Hey Phil, I’ve just read up on your recent posts after returning from Unreal Fest. I see you’ve cut a large number of objects from the dedicated server so that’s great. I’ll respond to all your points one by one, apologies for the wait.
NeedsLoadForServer behavior
You mentioned: “So, when looking into the UObject::NeedsLoadForServer, it looked like the engine code was already written with the mindset of removing primitives without collisions on the server. For some reason though the feature is mostly disabled, I don’t know if that’s a bug.”
I wasn’t aware, but that it’s disabled is in line with other default behavior, where we don’t want the engine to make assumptions for you. That’s just my guess though, if you want to know the answer with certainty let me know and I can ask around internally what the intention was.
FastGeo results
When you say that with FastGeo you reduced object count by roughly 24.5K, that’s compared to WorldPartitionRuntimeCellTransformerISMs, correct? Or is that compared to not transforming the level contents?

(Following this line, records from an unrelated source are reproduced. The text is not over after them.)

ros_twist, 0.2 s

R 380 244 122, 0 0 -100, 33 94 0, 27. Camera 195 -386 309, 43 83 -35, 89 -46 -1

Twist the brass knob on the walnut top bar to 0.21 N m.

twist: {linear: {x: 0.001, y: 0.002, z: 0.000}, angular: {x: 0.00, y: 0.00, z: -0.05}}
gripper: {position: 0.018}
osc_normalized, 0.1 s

As for the resulting GC times (18.74ms), how did you measure that exactly? I.e. which Unreal Insights timer, log message etc. If you’ll provide that, I can ask internally if anyone has ideas for how FastGeo could make GC times worse. But we’ll need some more granular info like how much of those 19ms is spent in PerformReachabilityAnalysis, GatherUnreachableObjects, and so on. A screenshots of an insights capture would be helpful here.
Incorrect results
Ending up with floating objects is wrong in the case of both WP runtime cell transformer and FastGeoStreaming. If you can repro that in a clean UE 5.7 Preview project, our dev team would appreciate that and would investigate it. Or, if you notice any factors that can trigger the floating objects (i.e. are they in embedded level instances, or child actor components, etc) that would be helpful too.

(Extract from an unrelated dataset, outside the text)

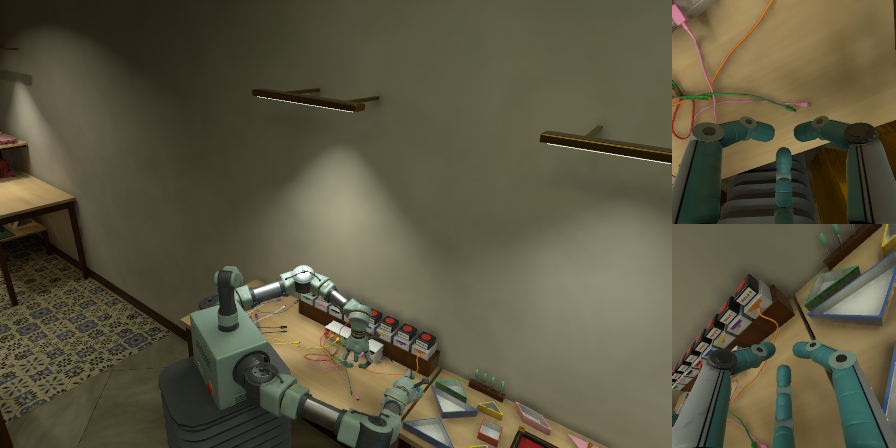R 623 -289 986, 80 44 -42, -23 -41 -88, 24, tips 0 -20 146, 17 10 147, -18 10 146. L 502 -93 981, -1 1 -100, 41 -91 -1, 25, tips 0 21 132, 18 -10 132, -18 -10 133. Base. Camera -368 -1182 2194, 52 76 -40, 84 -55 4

Is that 18-19ms server GC time acceptable or will you want to decrease that more? It might be worthwhile playing with different periods (30s) to see if more frequent GC results in faster passes. Or do them less frequent as long as the server is below a certain memory threshold.
BodySetup numbers
You asked before about whether high UBodySetup counts are to be expected. It depends on a number of factors:
- the number of unique static mesh and skeletal mesh assets you have.

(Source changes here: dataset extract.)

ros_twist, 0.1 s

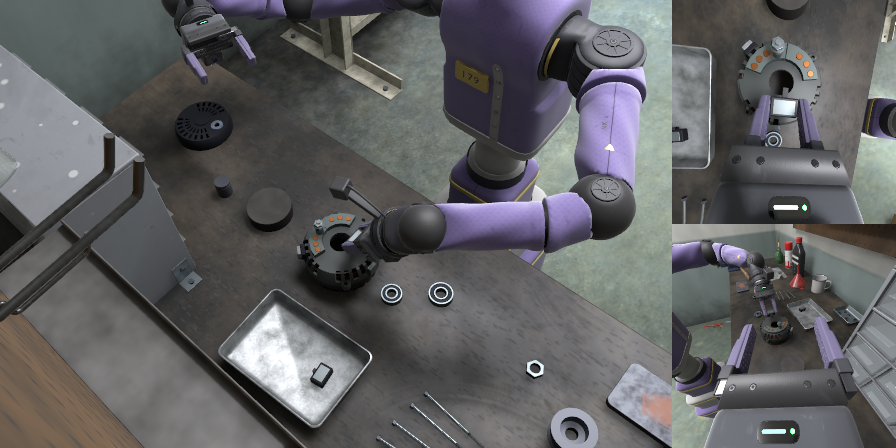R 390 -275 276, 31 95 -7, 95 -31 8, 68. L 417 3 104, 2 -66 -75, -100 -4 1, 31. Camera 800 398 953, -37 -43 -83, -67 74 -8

- every skeletal mesh component with per-poly collision constructs a UBodySetup
- every spline mesh component constructs a UBodySetup
This list isn’t exhaustive but I just had a look at what constructs UBodySetups. Since you have many spline mesh components, that number of body setups is expected. If you want to dig into it, you can execute this snippet at any time to log out the source of body setups:
ForEachObjectOfClass(UBodySetup::StaticClass(), [this](UObject* BodySetup)
{
UE_LOG(LogTemp, Warning, TEXT("FOUND BodySetup: '%s' in package '%s'"), *BodySetup->GetPathName(), *BodySetup->GetPackage()->GetName());
});
I suspect it’s the runtime created body setups from SplineMeshComponents though. If those spline mesh components need any collision / overlap / raycastability then they’ll need a body setup.